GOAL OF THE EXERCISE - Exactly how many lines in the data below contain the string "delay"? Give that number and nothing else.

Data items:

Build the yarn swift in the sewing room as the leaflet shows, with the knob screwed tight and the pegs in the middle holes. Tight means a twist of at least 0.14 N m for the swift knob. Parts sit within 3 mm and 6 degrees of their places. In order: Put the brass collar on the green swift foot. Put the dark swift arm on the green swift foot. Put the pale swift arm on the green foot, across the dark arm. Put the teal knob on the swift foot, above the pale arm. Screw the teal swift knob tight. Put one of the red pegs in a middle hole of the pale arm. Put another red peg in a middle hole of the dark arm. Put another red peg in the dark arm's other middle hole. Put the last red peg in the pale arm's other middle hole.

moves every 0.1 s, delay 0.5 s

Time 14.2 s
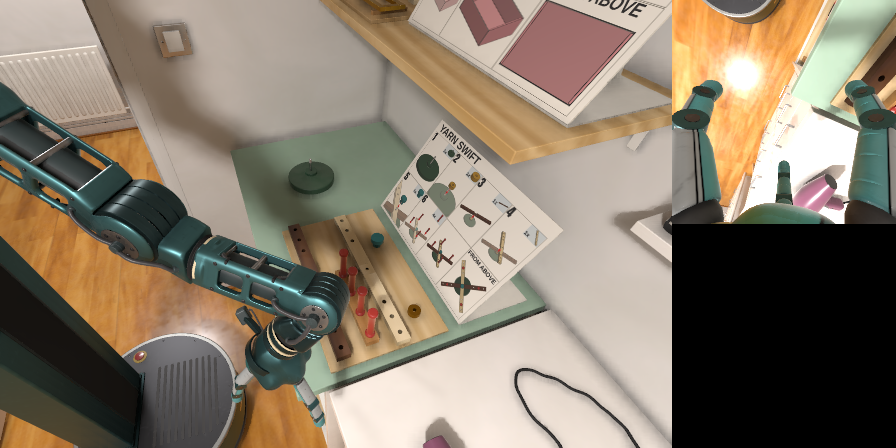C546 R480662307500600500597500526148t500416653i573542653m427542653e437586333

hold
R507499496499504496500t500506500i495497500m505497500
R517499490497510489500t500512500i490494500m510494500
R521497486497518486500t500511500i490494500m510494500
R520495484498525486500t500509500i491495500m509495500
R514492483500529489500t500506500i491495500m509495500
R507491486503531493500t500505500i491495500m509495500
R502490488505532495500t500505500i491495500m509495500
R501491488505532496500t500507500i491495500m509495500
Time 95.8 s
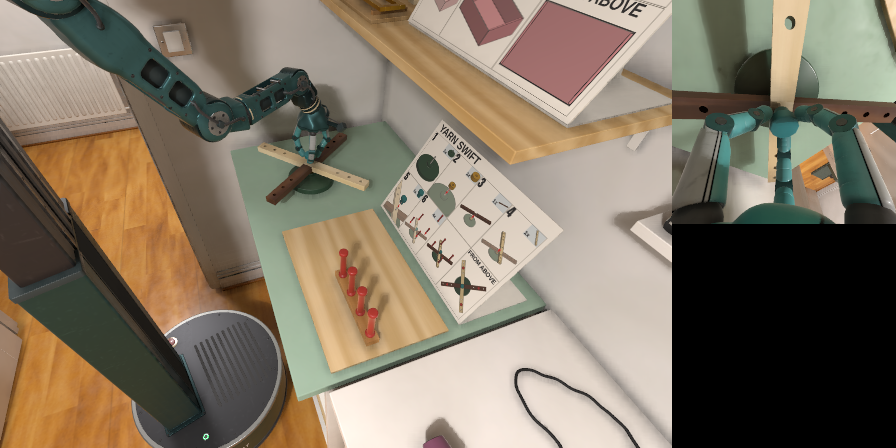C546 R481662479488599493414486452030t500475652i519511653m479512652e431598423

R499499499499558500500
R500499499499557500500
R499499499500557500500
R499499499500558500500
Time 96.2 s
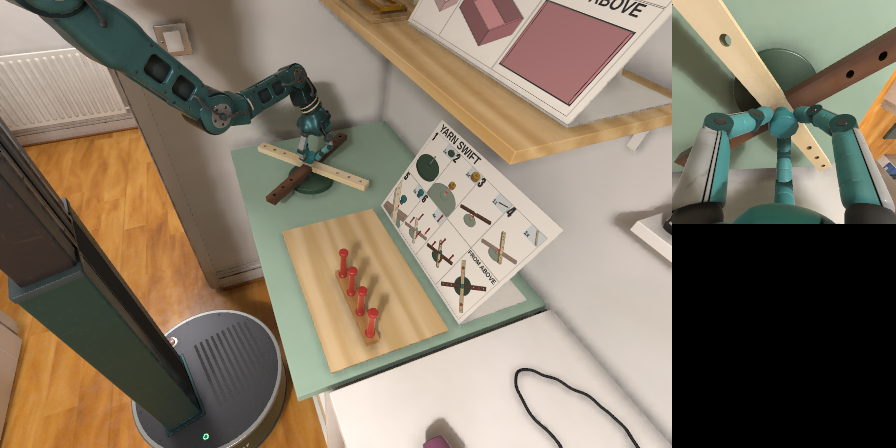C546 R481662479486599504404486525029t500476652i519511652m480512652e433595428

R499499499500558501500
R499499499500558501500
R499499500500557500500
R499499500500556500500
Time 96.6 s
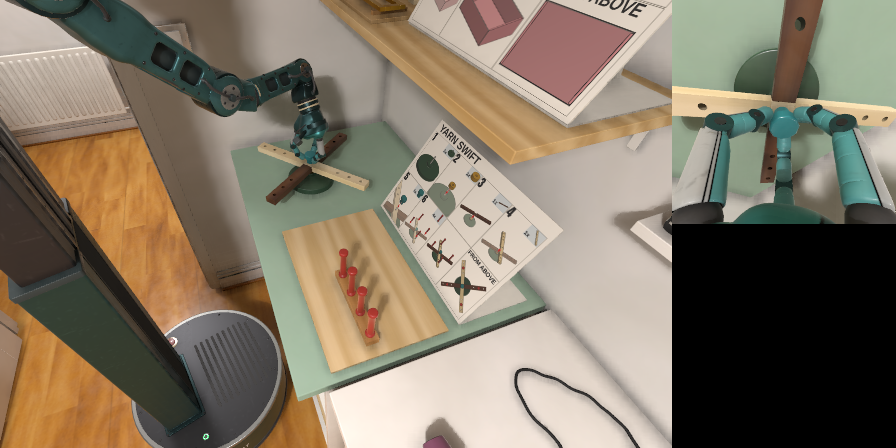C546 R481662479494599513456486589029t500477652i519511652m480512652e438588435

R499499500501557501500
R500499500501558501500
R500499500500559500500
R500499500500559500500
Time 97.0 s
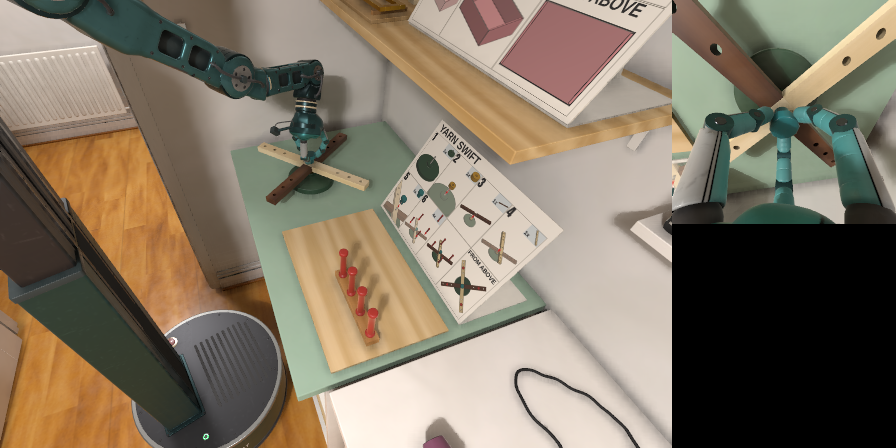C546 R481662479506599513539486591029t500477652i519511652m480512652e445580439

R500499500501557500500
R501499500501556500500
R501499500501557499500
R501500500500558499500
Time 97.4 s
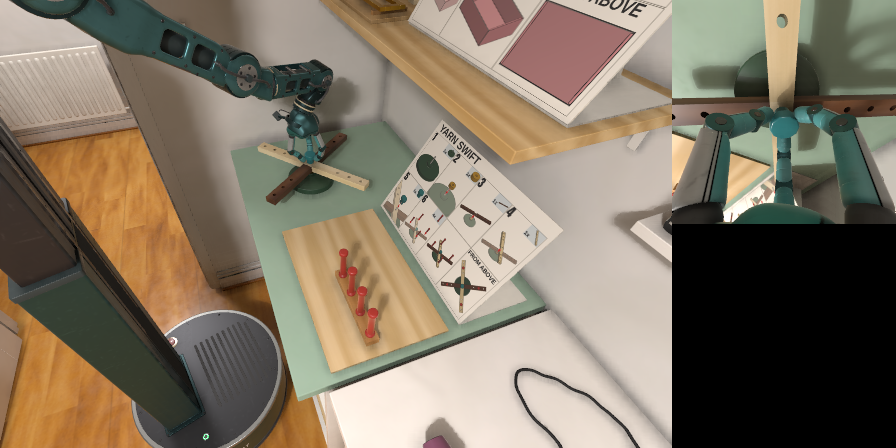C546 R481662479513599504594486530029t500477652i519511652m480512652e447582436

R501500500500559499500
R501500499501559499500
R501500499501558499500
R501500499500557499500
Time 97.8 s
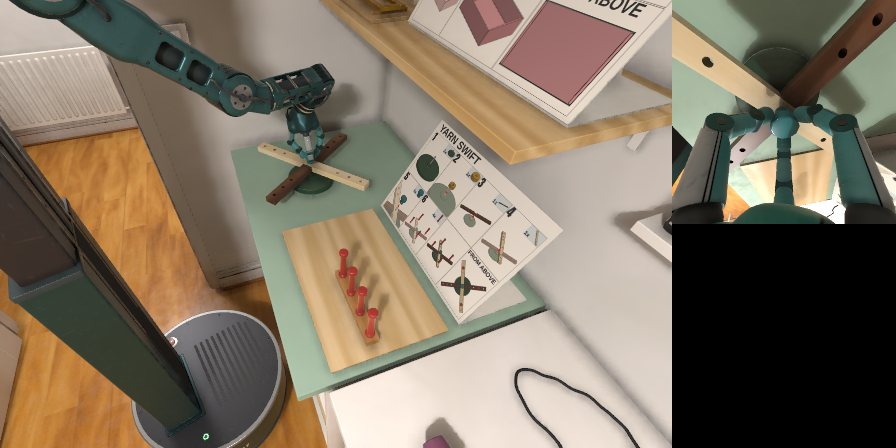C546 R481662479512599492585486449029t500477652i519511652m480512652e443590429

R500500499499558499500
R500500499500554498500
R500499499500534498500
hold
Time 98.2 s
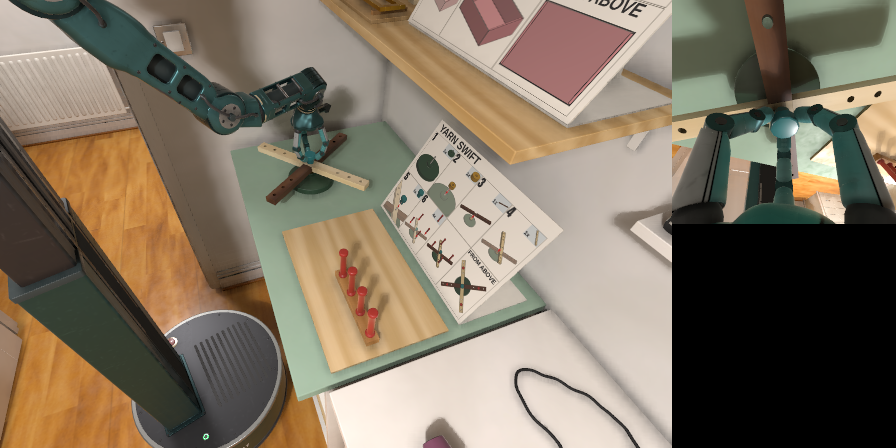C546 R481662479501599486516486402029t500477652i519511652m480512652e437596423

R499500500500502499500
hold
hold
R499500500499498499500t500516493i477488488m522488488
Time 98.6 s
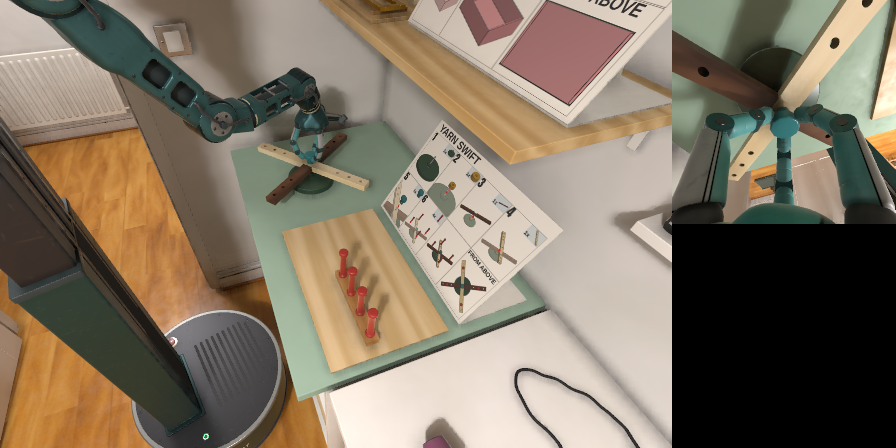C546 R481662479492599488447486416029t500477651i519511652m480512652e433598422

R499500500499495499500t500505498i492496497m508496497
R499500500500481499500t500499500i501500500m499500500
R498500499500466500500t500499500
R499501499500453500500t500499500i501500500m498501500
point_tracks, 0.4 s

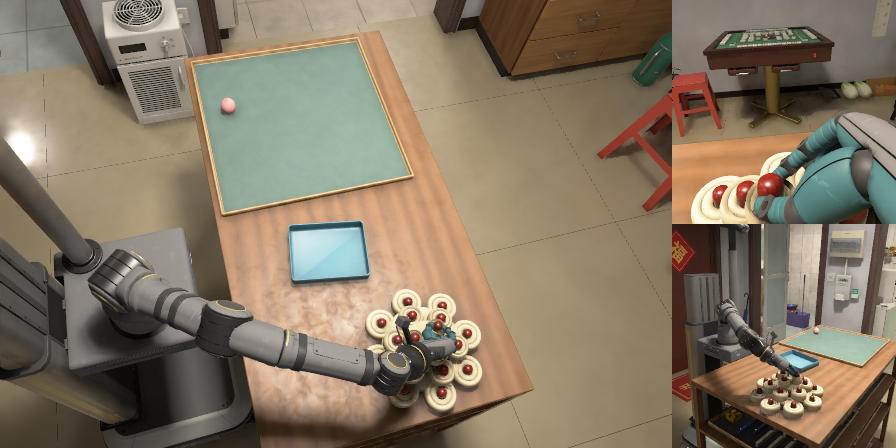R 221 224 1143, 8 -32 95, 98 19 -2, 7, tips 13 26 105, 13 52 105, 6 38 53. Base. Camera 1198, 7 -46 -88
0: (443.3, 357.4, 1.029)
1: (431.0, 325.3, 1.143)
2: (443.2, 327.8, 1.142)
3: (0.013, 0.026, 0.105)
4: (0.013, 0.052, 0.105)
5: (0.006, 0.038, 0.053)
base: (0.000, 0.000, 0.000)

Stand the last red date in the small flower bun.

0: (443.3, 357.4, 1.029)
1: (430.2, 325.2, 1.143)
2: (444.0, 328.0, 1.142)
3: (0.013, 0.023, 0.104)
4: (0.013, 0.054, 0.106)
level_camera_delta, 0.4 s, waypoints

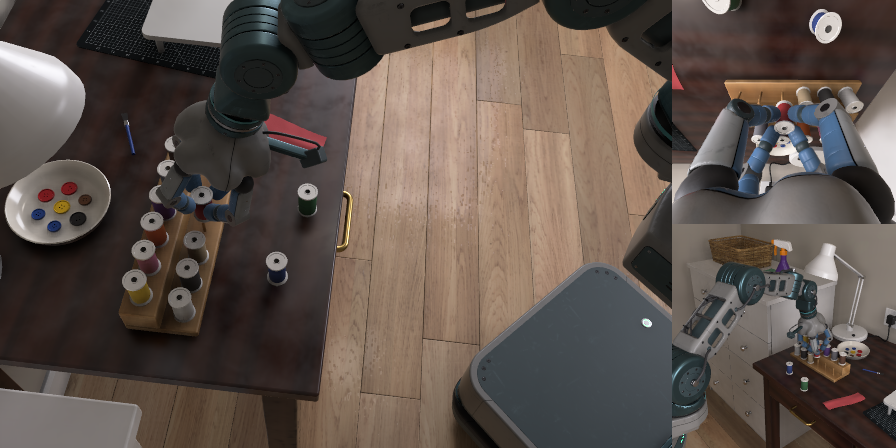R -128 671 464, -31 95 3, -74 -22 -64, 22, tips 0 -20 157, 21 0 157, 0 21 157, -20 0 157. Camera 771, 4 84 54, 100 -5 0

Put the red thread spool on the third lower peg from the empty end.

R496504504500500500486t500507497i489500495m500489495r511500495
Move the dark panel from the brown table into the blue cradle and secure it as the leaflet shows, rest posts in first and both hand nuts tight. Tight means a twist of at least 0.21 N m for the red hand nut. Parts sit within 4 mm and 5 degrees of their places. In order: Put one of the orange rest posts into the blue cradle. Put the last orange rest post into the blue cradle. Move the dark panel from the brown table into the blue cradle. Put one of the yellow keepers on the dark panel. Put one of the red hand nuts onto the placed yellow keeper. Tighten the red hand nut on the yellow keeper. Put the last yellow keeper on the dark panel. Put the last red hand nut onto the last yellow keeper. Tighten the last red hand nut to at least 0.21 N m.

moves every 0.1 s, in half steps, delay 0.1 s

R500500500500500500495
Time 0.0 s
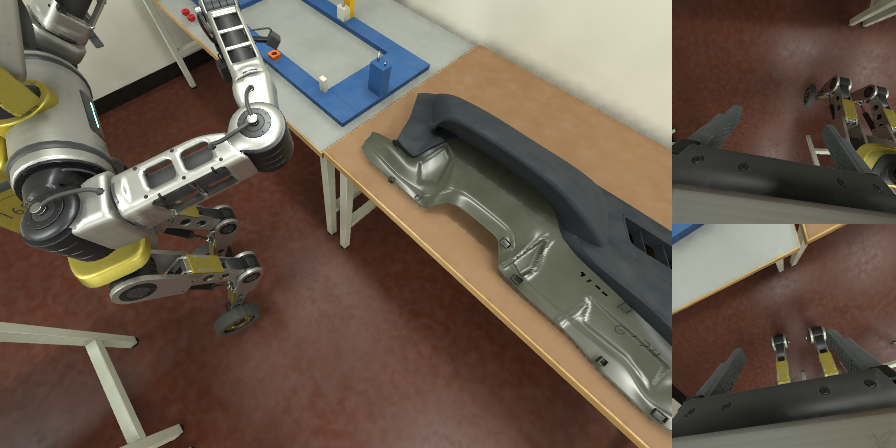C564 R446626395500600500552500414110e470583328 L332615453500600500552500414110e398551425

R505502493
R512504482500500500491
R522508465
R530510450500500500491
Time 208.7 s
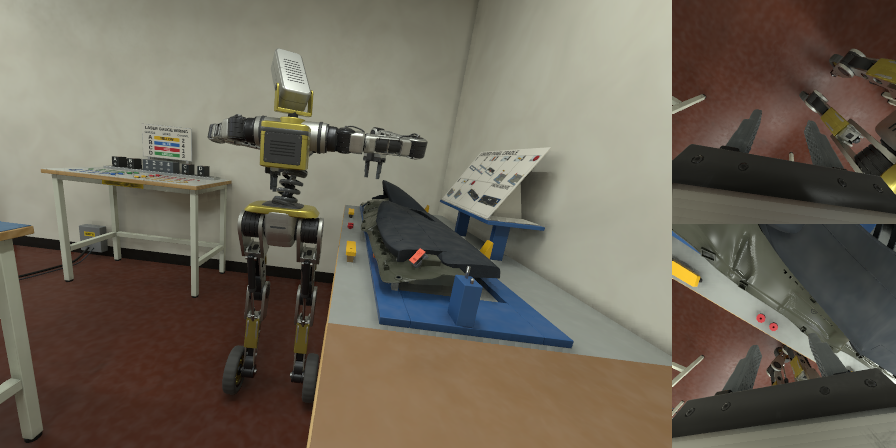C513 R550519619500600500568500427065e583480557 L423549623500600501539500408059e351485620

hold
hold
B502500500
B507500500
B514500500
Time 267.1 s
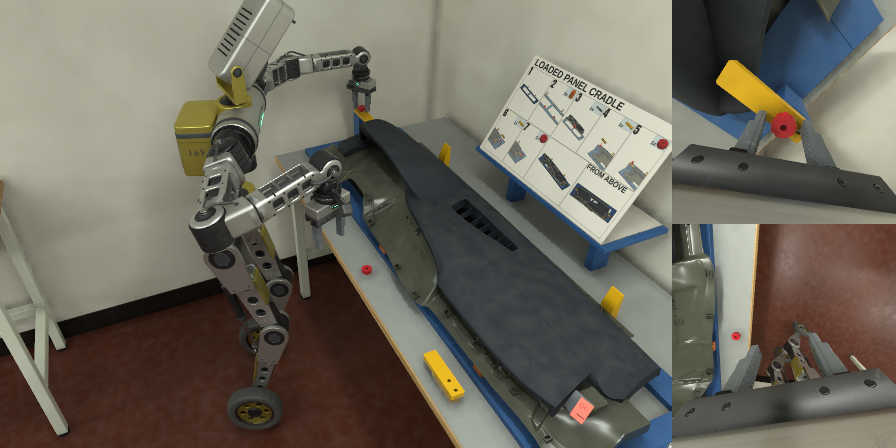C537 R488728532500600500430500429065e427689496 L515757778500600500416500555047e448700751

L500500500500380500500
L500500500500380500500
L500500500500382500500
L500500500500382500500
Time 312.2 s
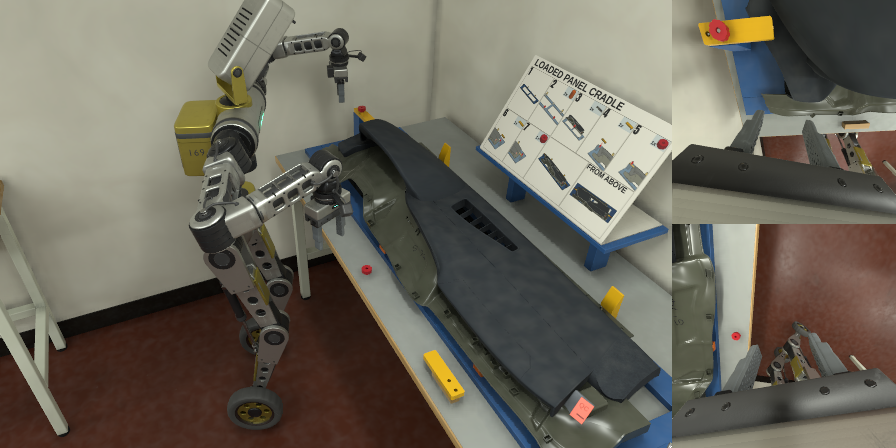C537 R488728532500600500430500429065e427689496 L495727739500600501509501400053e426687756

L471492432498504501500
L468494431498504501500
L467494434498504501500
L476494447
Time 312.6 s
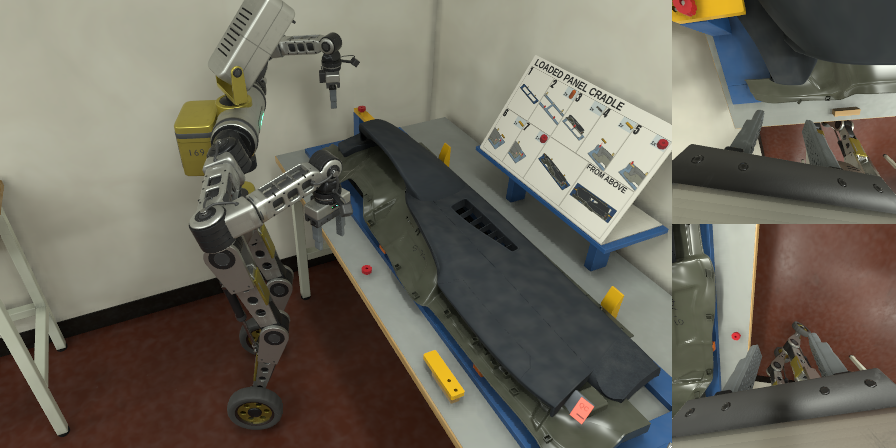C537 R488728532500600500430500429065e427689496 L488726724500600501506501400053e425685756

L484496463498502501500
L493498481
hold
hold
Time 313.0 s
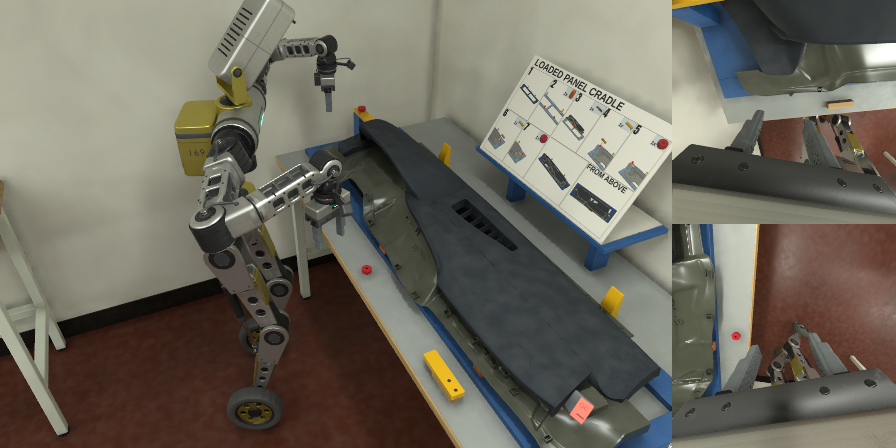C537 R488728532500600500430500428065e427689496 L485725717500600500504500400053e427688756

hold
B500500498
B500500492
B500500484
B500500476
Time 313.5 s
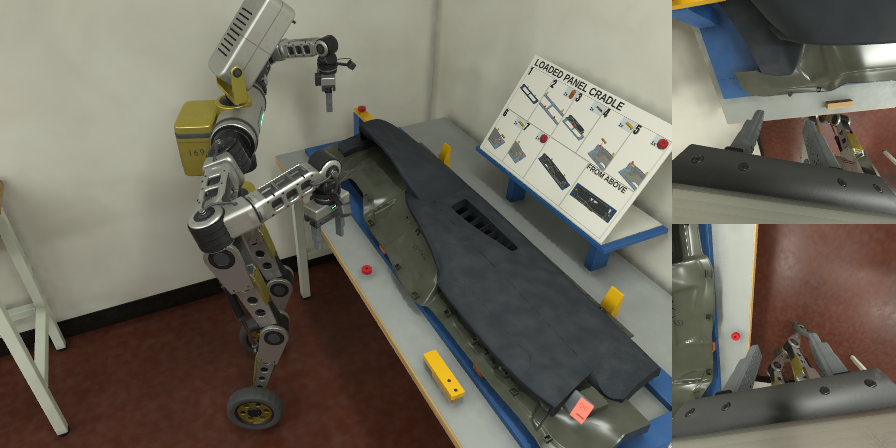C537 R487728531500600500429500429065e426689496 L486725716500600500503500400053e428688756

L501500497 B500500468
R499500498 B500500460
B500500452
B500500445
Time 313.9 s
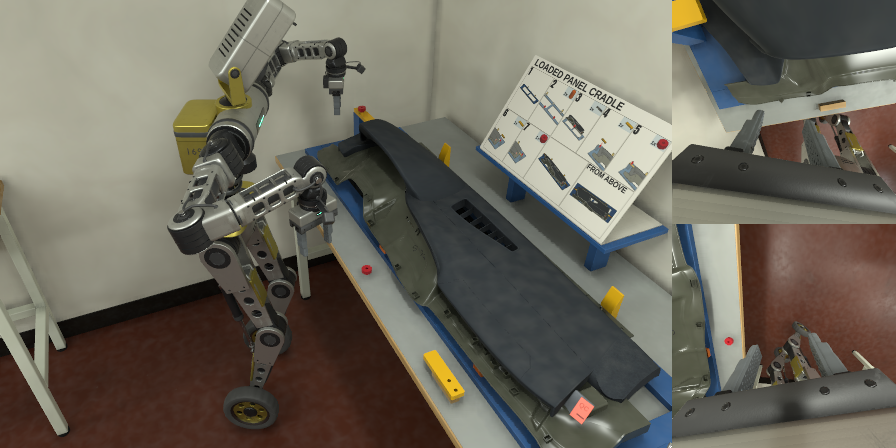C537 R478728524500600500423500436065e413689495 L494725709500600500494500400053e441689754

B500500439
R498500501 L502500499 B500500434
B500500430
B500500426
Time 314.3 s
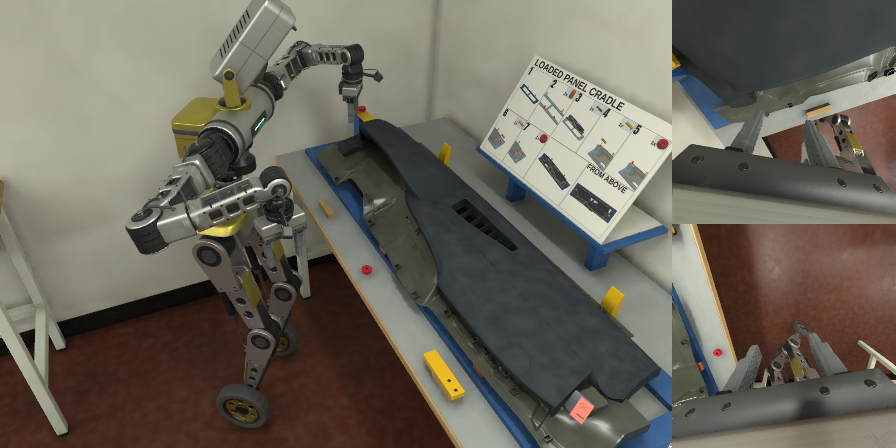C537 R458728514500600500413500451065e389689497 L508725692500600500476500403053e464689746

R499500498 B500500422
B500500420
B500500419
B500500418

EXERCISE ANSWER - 2